Before it was on the air, the permit was sold to a religious broadcaster. In March 1990, Dale A. Owens reached an agreement to sell the permit for this still-under construction station to the Educational Media Foundation. EMF owns hundreds of stations around the U.S. featuring Christian radio formats "K-LOVE" and "Air1." The deal was approved by the FCC on April 25, 1990, and the transaction was consummated on June 13, 1990.

The new owners filed an application with the FCC in July 1992 to change the transmitter location, increase the station's signal daytime power to 2,200 watts, and lower the nighttime power to 200 watts. The FCC granted authorization for these changes to the construction permit on December 22, 1992. After several extensions, KEZF finally received its license to cover from the FCC on July 16, 1993.

Eleven days after receiving the license, the Educational Media Foundation applied to the FCC for a waiver of its "main studio rule" to allow the station to be programmed from Sacramento, California, and operated as a non-commercial educational radio station. After a second application in April 1996, the FCC granted this request on March 4, 1997.

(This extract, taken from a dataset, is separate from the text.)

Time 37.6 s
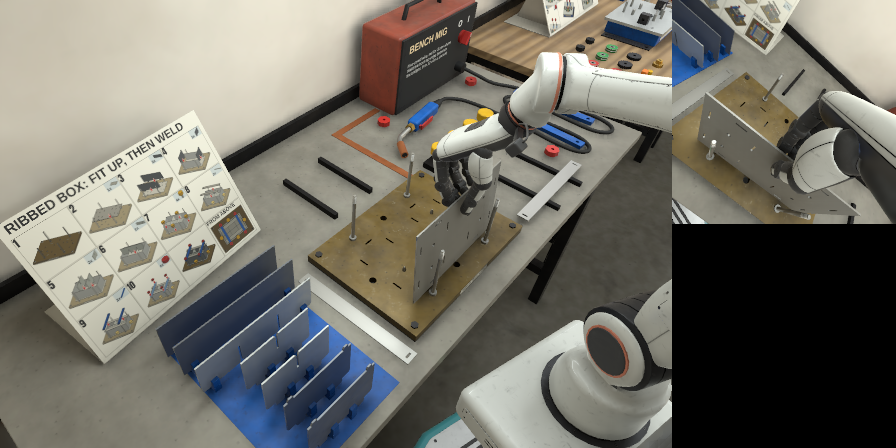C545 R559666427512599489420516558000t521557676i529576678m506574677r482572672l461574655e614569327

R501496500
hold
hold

EMF intended to make the station part of its K-LOVE Radio Network. EMF applied to the FCC for a new [call sign and granted KLVP on February 10, 1997. Those call letters refer to K-Love Portland. The call sign was changed again to KSKD on October 20, 1997, before returning to KLVP on December 22, 1997, where it would remain until the station was sold in 2006.

===La X 1040===

"La X" branding

On April 30, 2006, the Educational Media Foundation reached an agreement to sell this station to Churchill Communications, LLC, for a reported total price of $1.8 million. The deal was approved by the FCC on July 24, 2006, and the transaction was consummated on July 31, 2006. The new owners had the FCC assign the station new call sign KXPD on July 31, 2006. On the same day, the FCC authorized the station to resume operations as a commercial radio station and licensed KXPD to operate through at least February 1, 2014.

KXPD broadcast a mixed Regional Mexican music and Spanish-language talk radio format branded as "La X 1040". Weekday programs on "La X" included a morning show called "Nelson, Tere y el Morrillo", a mid-day show hosted by Fernando Sobrevilla, and afternoon drive is hosted by El Capitan Hernandez. These programs were aired in conjunction with sister station KXOR (660 AM) in Eugene, Oregon.

In 2007 and 2008, the station aired select Oregon State Beavers football and baseball games in Spanish. In 2008, KXPD broadcast the home games of the Portland Timbers, a professional soccer team in the USL First Division. The broadcasts included a 25-minute pre-game show and play-by-play by Fernando Sobrevilla.

===Silent===
On December 30, 2009, KXPD went off the air citing "substantial decreases in its revenue flow" over the past three years. In its application to the FCC for special temporary authority to remain silent, the station's license holder claimed that "losses have reached the point that the station no longer generates sufficient funds to pay operating expenses" and that the company is seeking to either sell the station or refinance and return to operation. The FCC granted the station authority to remain silent on March 4, 2010. This temporary authorization was scheduled to expire on September 4, 2010.

The FCC granted an extension of this authority until December 30, 2010, after which the station would have been off the air for a full year and the station's license subject to involuntary forfeiture. KXPD returned to the air full-time on December 29, 2010.

===Old Time Radio and Russian programming===
The station began broadcasting full-time "Old Time Radio" content featuring comedy, mystery, and adventure programs from the 1930s through 1960s. Between some episodes, KXPD broadcast brief, pre-recorded station identification messages. On January 31, 2011, KXPD went silent again. KXPD returned to the air again on June 9, 2011, with old-time radio programs and then went silent again on June 12, 2011. As of July 2, 2011, KXPD returned with Chinese language programming.

In 2020, it was acquired by PIN Investments, Inc., to air Russian language programming from the Slavic Family Network.